I suppose I could persue the bug databases (I work for Sun as a software engineer),
however, I'll take the more expedient path of

 1. Pulling a copy of lsof (not shipped with Solaris) and see if it sheds any light, and
 2. If I don't get satisfaction from 1, then scheduling a reboot for tonight....

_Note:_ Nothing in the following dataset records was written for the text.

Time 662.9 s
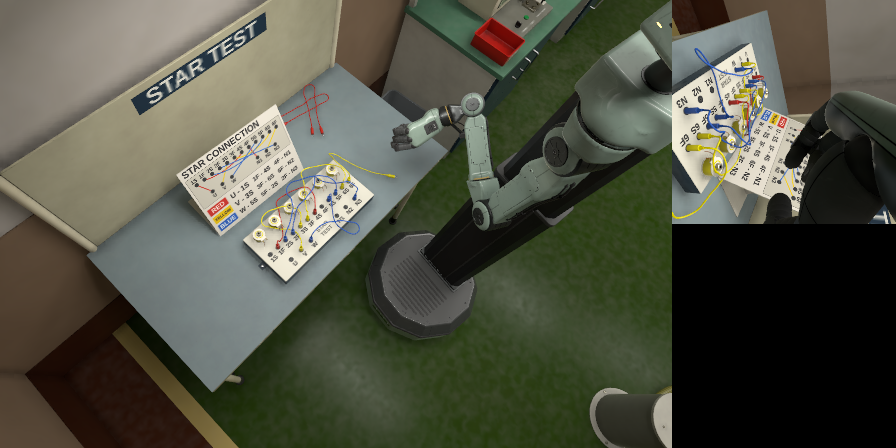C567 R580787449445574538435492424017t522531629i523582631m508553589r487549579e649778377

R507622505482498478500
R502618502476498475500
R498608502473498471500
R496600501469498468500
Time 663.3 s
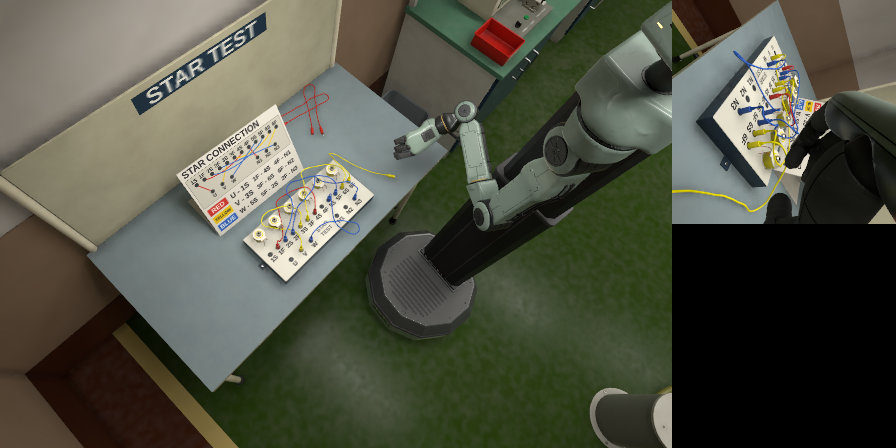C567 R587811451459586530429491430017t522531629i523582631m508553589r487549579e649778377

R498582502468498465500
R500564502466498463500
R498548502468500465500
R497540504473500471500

I suppose I could also update my patches for the system too...
Comment 5 Dan Newman 2006-09-08 13:35:36 UTC
FWIW, lsof turns up nothing on those ports....  For example,

# lsof -i :6998
#

But lsof is working as shown by running it when SlimServer 6.5 2006-09-03 is running
and bound to port 8998

# lsof -i :8998
COMMAND   PID     USER   FD   TYPE        DEVICE SIZE/OFF NODE NAME
perl    23149 slimbeta   10u  IPv4 0x300044e1b70      0t0  TCP *:8998 (LISTEN)
perl    23149 slimbeta   15u  IPv4 0x30609e8e1f0 0t618836  TCP mtbaldy.us:8998->dhcp-10.30.0.4.mtbaldy.us:49569 (ESTABLISHED)
#

And, yes, I tried running SlimServer 6.5 2006-09-08 on 8998 also: as with the other ports I tried,
it couldn't bind.  (No other SlimServer was running at that time.)  Beats me why this 2006-09-08
build cannot bind to any ports and the 2006-09-03 can.  At this point I'll probably try a reboot
this evening.
Comment 6 Dan Newman 2006-09-08 14:46:16 UTC
In light of

http://sunsolve.sun.com/search/document.do?assetkey=1-26-101834-1&searchclause=101834

I'll be installing Solaris patch 118305-05 tonight.  Since that patch needs to be followed by a reboot,
it won't be obvious what the "real" fix was for this issue with SlimServer as I will have changed two
variables at once: installed a patch AND rebooted the system.  I'll update this bug after the reboot.
Comment 7 Dan Newman 2006-09-08 15:39:00 UTC
Closing as INVALID.  This is indeed a (known) Solaris 9 (and 10) bug.  Spoke with
a/the responsible engineer at Sun, stopped and restarted some interfaces, and
all works now (but will again get into a bad state until such time that I apply patches
112233-12 and 118305-08).  My situation was apparently exacerbated by use of virtual
interfaces and IP multipathing so hopefully it's less likely that others may see this.
Comment 8 Dan Newman 2006-09-12 09:52:03 UTC
Wanted to add one additional bit of debugging info.  If a machine is running the
network backup system Legato Networker / EMC Networker / Sun EBS then the
backup system may be usurping TCP ports 7937-9936 such that processes may
not be able to bind to them even if they don't show up in use with lsof or netstat.
After I installed the Sun patches mentioned previously in this report, I still had
difficulty with some ports in that range.  Use nsrports -S to resolve any
issues with that port range.
Comment 9 Chris Owens 2006-09-12 10:57:07 UTC
Thanks for the additional info, Dan!